The welfare benefits in Goldberg were a matter of statutory entitlement for persons qualified to receive them. Goldberg v. Kelly, 397 U.S. 254, 262 (1970). The Court of Appeals here observed (slip op., p. 6) that:
The first requirement of Article III standing is that the plaintiff must have suffered an "injury in fact" -- an invasion of a legally protected interest which is (a) concrete and particularized, and (b) "actual or imminent, not conjectural or hypothetical." Lujan v. Defenders of Wildlife, 504 U.S. 555, 560 (1992). The parents here simply had no legally protected interest in using Bob Jones University curriculum materials in a California public charter school.
Deciding whether an imterest is actually legally protected or not is a merits decision. For standing, all one needs is a plausible (nonfrivolous) argument that one has a legally progected interested. The parents passed that test.
Under your approach, every case would be decided on standing. If standing requiresz that the plaintiff’s claimed interest has to actually be legally protected, then the judge would first have to determine whether the interest is actually legally protected or not - that is, which side wins the whole case. That’s just not how standing works. Standing is determined at the beginning of oroceeds, not after they are finished. Standing only requires a non-frivolous argument that the interest is legally protected. Whether it actually is or not is what the merits proceedings decide.
I understand there was a California law saying their interest wasn’t legally protected. But they claimed, non-frivolously, that that law was unconstitutional. Their claim was sufficiently non-frivolous that they had standing to make it.

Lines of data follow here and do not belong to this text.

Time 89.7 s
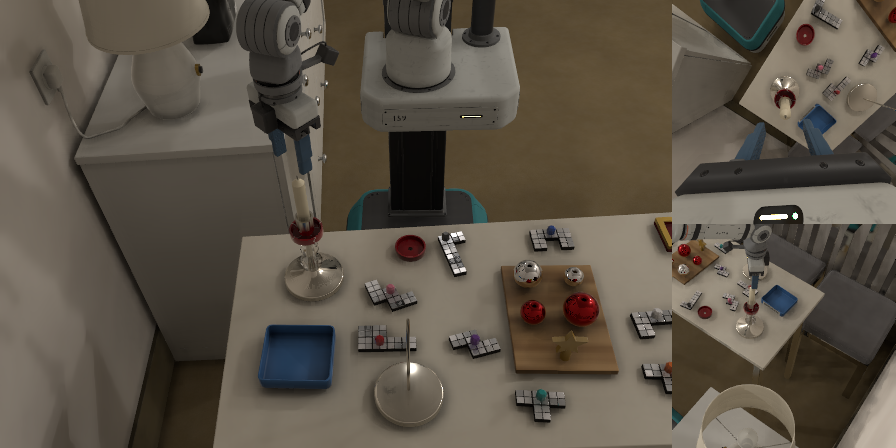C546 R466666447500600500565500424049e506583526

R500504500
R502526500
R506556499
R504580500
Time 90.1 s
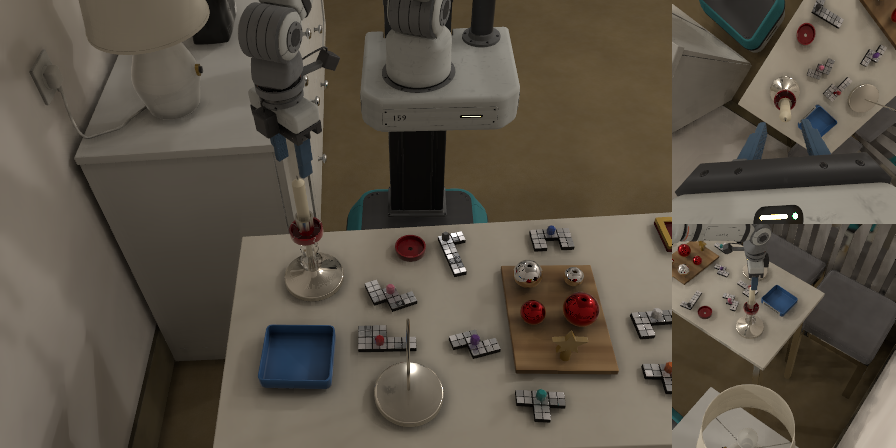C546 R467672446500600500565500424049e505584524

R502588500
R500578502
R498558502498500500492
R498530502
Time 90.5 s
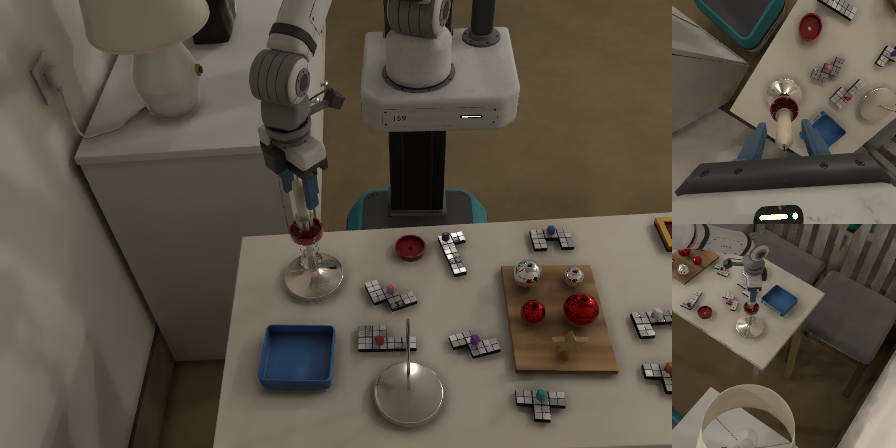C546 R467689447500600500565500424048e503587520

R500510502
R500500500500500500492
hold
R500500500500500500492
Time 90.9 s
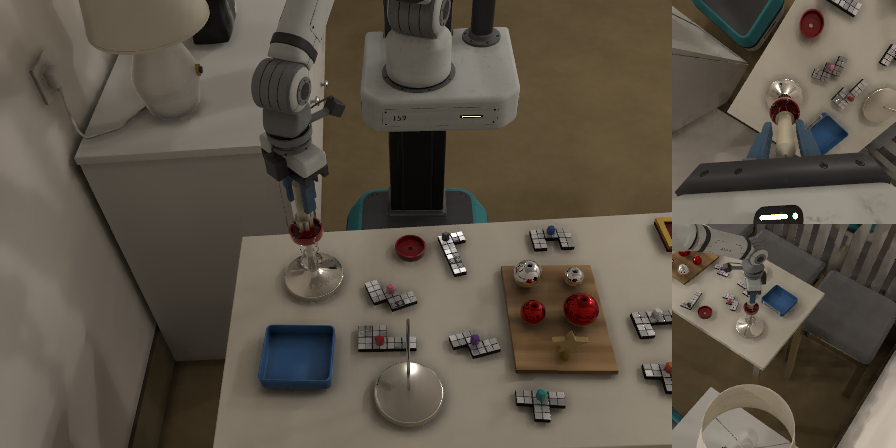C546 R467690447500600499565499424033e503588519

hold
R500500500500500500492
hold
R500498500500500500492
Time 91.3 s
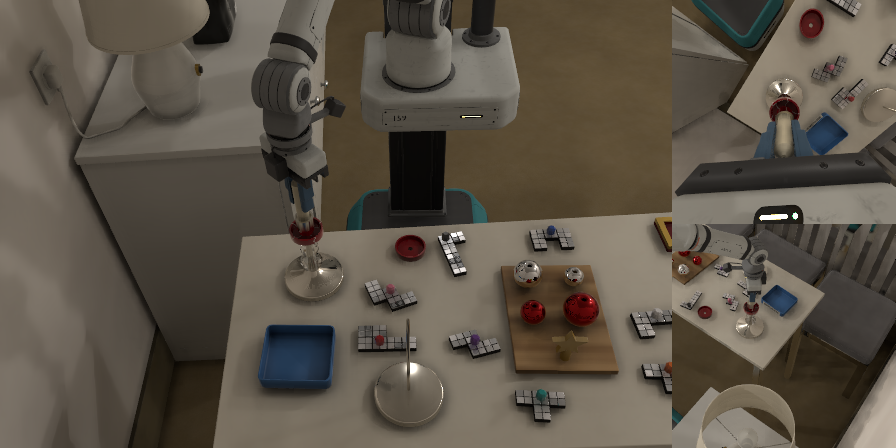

If they were right and the law was unconstitutional, they would win.
I hope that the plaintiffs' counsel did not take this case on a contingent fee basis, and I hope they got paid handsomely.
I suspect there are any number of advocacy groups willing to supply lawyers pro bono on issues like this.
Attorneys from King & Spalding LLP are identified as plaintiffs' counsel. I would be surprised if three different offices of that firm worked the case pro bono.
I wonder who is footing the bill.
Hopefully people will realize secular also means getting rid of sectarian ideological cult brainwashing material like 'social justice' and 'progressivism' and not just the religions/cults they personally disapprove of.
That's precluded by the ancient legal doctrine of Pinguis Fors. AKA Fat Chance.
And just how are 'social justice' and 'progressivism' materials sectarian? Those ideologies are secular in nature.
When liberals claimed that socially conservative positions like opposition to abortion (and drugs, alcohol, homosexuality, fornication, gambling, etc etc. etc.) were religious and not secular, judges came up with a test that defines religion very narrowly. Religion involves doctrines about a supreme being or beings. Because beliefs about how human beings should behave - whatever those beliefs are - are not doctrines about a supreme being or beings, they are not religion.
“Progressivism” and “social justice” are beliefs about how human beings should behave, not doctrines about a supreme being or beings. So, aplying the same test that was used for the conservative social positions that liberals accused of being religion, the test gives the same result. They are secular moral positions, not religion.
Waht’s sauce for the goose has to be sauce for the gander.
After all, John Calhoun claimed that opposition to slavery was nothing but religious superstition.
Every zealot tends to believe that people with different or opposing ideas are irrational religious nuts. You’re no different from any of the others. It’s part of the American way.